In principle, it notes that the weekly fees generated by the Ethereum network reached their lowest in the last three years a month ago. These were $12.1 million (USD) and have since nearly doubled.
In this way, they exhibit some recovery to levels that are not yet the best of 2023, as seen below. For Matrixport, this shows that revenue on Ethereum has bottomed out and there is "a tactical position at play."

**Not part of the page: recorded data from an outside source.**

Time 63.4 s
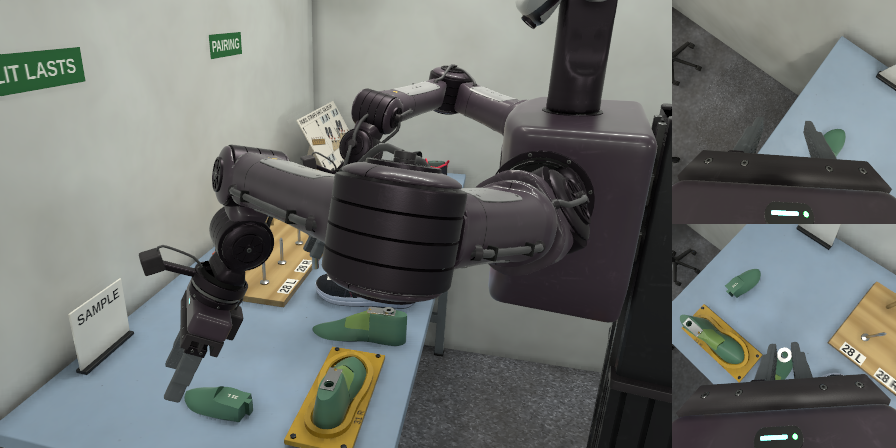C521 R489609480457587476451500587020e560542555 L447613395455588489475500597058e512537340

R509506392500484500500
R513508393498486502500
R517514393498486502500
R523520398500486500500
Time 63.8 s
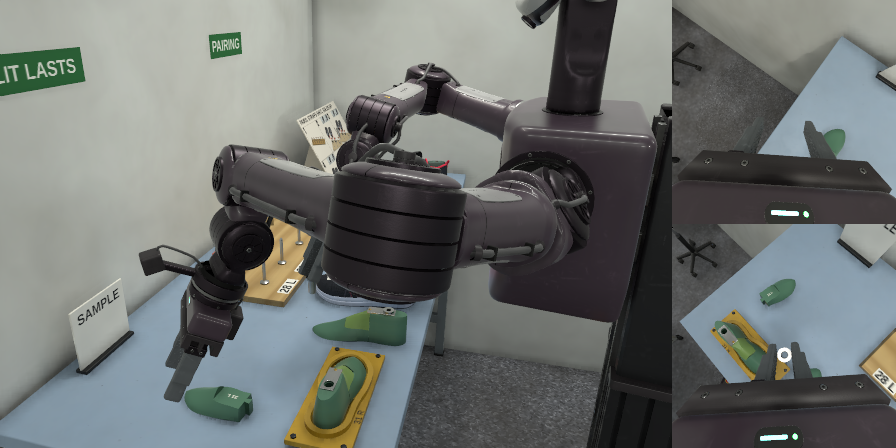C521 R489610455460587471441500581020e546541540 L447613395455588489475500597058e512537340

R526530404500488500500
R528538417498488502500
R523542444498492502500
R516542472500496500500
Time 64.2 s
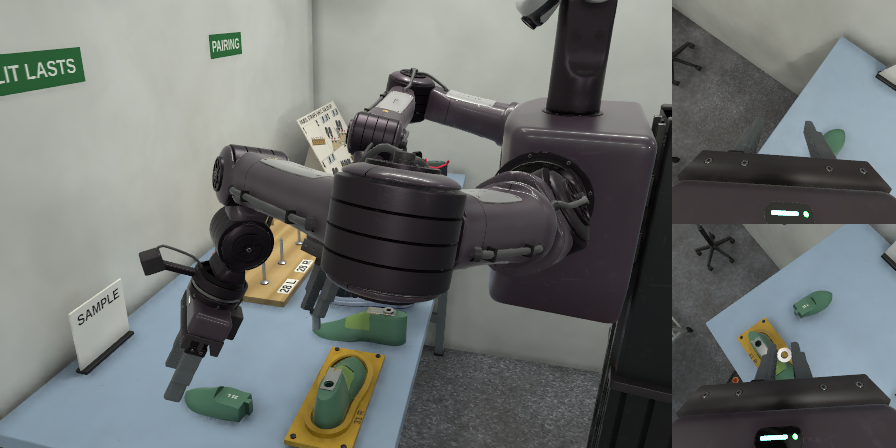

The company explains that the current weekly fees indicate minimal interaction with decentralized finance (DeFi) applications, nonfungible token (NFT) issuance, and other activities. And he expects it to recover eventually, benefiting traders who take positions today.
As for the cryptocurrency's price, the investment company stresses that "as long as ETH remains above $1,800, traders should remain bullish."
The reason for this is that the price of the coin has managed to make "a double breakout". On the one hand, it has broken the descending trendline of lower and lower highs, which is marked in black on the chart. On the other hand, it has broken above the support bottom at $1,550 to the current levels.
Matrixport further mentions that bitcoin's (BTC) dominance in the cryptocurrency market peaked on Oct. 26 at 53.4% and has since declined to 51.8%. Meanwhile, the trading volume ratio of bitcoin and ether has fallen by half.
"Both indicators signal that the 'peak' interest in BTC is behind us and that altcoins (including ETH) have a chance to perform better," Matrixport said.
In addition, he highlighted that when the ETH-BTC ratio is at its lowest point as it currently is (black line of the chart), its MP Greed & Fear indicator suggests that altcoins could outperform BTC.